Data at Memory Addresses 14-15:

• Addr 14: 00000011 → data 3
• Addr 15: 00001110 → data 14

Execution Trace (Highlights):

• PC=0: LOAD_A 14. Fetches 0010 1110. Decodes. Executes: Register A gets RAM[14] (which is 3). PC becomes 1.
• PC=1: LOAD_B 15. Fetches 0001 1111. Decodes. Executes: Register B gets RAM[15] (which is 14). PC becomes 2.
• PC=2: ADD B, A. Fetches 1000 0100. Decodes. Executes: ALU calculates A (3) + B (14) = 17. Register A gets 17. PC becomes 3.
• PC=3: STORE_A 13. Fetches 0100 1101. Decodes. Executes: RAM[13] gets A (17). PC becomes 4.

6. The Importance of HALT

"Instructions and data live together as plain numbers in the same RAM." Without a HALT instruction, the CPU would continue fetching and attempting to execute whatever bit patterns are next in memory, potentially leading to a "crash." Real programs always terminate with a HALT instruction.

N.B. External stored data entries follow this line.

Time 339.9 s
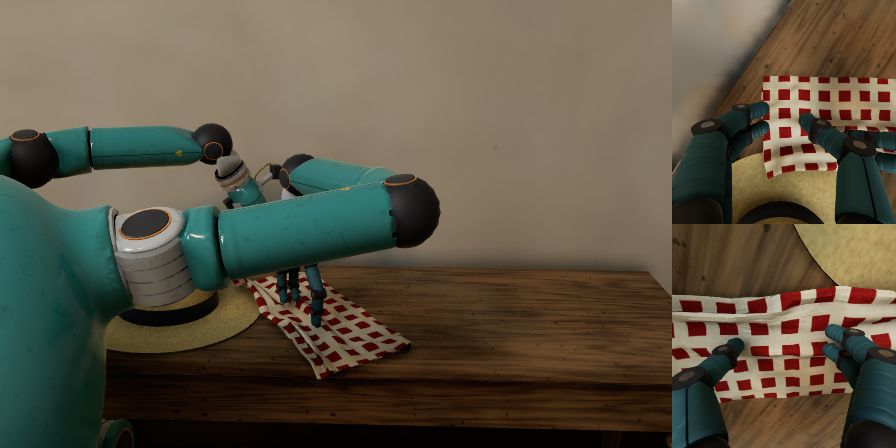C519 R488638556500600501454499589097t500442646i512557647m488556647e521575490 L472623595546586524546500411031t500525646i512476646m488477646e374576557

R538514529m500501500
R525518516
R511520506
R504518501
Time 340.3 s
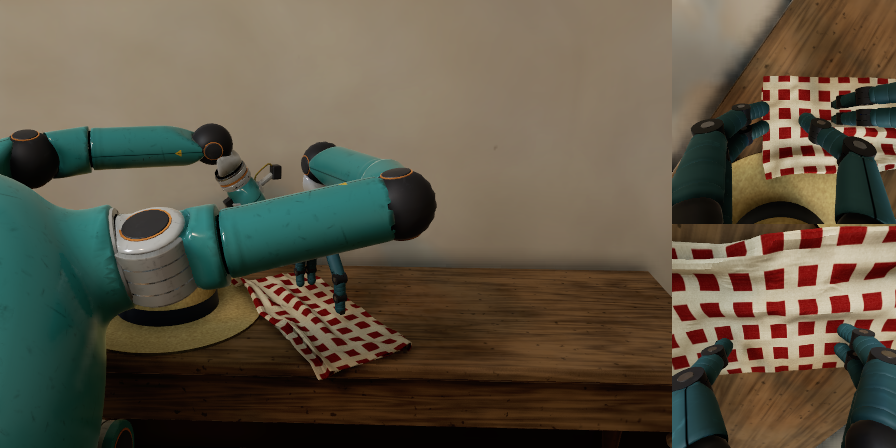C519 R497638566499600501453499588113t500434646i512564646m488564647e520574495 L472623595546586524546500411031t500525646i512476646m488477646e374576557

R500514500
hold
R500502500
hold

7. Changing Program Order: JUMP Instructions

Normally, the Program Counter increments sequentially. However, JUMP instructions allow for non-sequential execution, enabling loops and conditional logic.

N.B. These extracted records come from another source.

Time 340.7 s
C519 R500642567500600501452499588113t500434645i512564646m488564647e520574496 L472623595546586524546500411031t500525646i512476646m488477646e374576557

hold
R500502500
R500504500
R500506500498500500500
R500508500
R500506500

• JUMP k (Unconditional Jump): This instruction overwrites the Program Counter with the value k, causing the CPU to fetch the next instruction from address k. This is "great for loops."
• Example: Replacing an instruction with JUMP 2 would create a loop, sending execution back to address 2.

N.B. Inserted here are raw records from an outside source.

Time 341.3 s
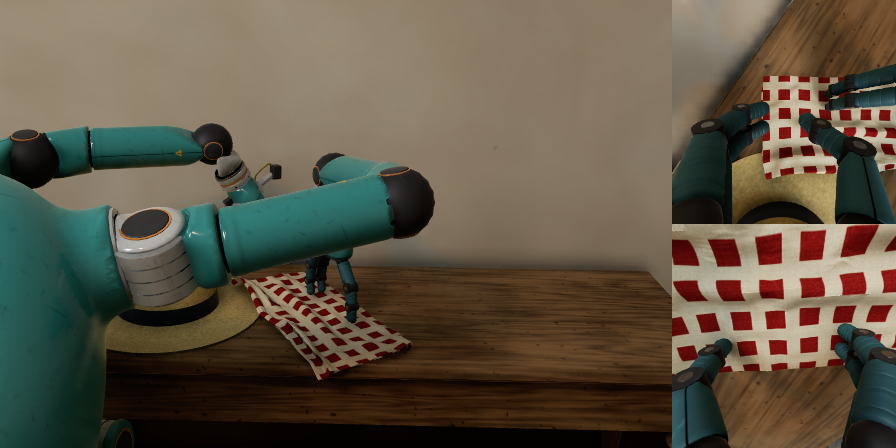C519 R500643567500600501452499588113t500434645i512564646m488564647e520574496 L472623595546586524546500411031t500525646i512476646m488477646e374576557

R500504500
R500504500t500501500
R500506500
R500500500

8. Conditional JUMPs and Program Logic

To create more sophisticated programs, CPUs use conditional JUMP instructions. The ALU (Arithmetic Logic Unit) sets "flags" (e.g., Negative, Zero) based on the results of operations.

• JUMP_NEGATIVE k: Jumps to address k only if the Negative flag is set.
• Similarly, JUMP_IF_EQUAL, JUMP_IF_GREATER, etc., allow programs to make decisions based on data.

Insight: Conditional jumps demonstrate how "software synthesized division remainder even though the ALU had no divide—power of programs." This highlights how complex operations can be built from simple instructions and control flow.

9. Instruction Set Limits and Scaling

The tiny CPU example demonstrates limitations:

• Opcode Bits: 4 opcode bits allow for a maximum of 16 distinct instructions.
• Operand Bits: 4 operand bits limit addressing to only 16 memory locations.

Real CPUs overcome these limitations by:

1. Longer Instructions: Using 32-bit or 64-bit instructions to accommodate more opcodes and larger address spaces.
2. Variable-Length Instructions: Instructions can vary in length, with the opcode often determining if additional bytes are needed for larger immediate values or addresses (e.g., 8-bit or 16-bit addresses).

Impact: "Bigger/variable formats let programs jump farther and address more memory."

10. Reality Check: Evolution of CPUs

While the fundamental "Fetch → Decode → Execute" heartbeat remains, modern CPUs are significantly more complex:

• Intel 4004 (1971): Supported 46 instructions.
• Modern CPUs (e.g., Core i7): Have "thousands of opcodes/variants" and instructions ranging from "1–15 bytes long."

11. Quick Recap: The CPU's Program Execution Flow

1. Program and Data in RAM: Instructions and data are loaded into Random Access Memory.
2. Fetch: The CPU retrieves an instruction from RAM, guided by the Program Counter.
3. Decode: The Control Unit interprets the instruction's opcode and operand.
4. Execute: The CPU performs the operation using its registers, ALU, and RAM as necessary.
5. PC Update/Jump: The Program Counter is updated (incremented for sequential flow or changed by a JUMP instruction).
6. Repeat: The cycle continues until a HALT instruction is encountered.

Conclusion: "With jumps and conditions, tiny steps become powerful programs. That’s the magic of software driving hardware."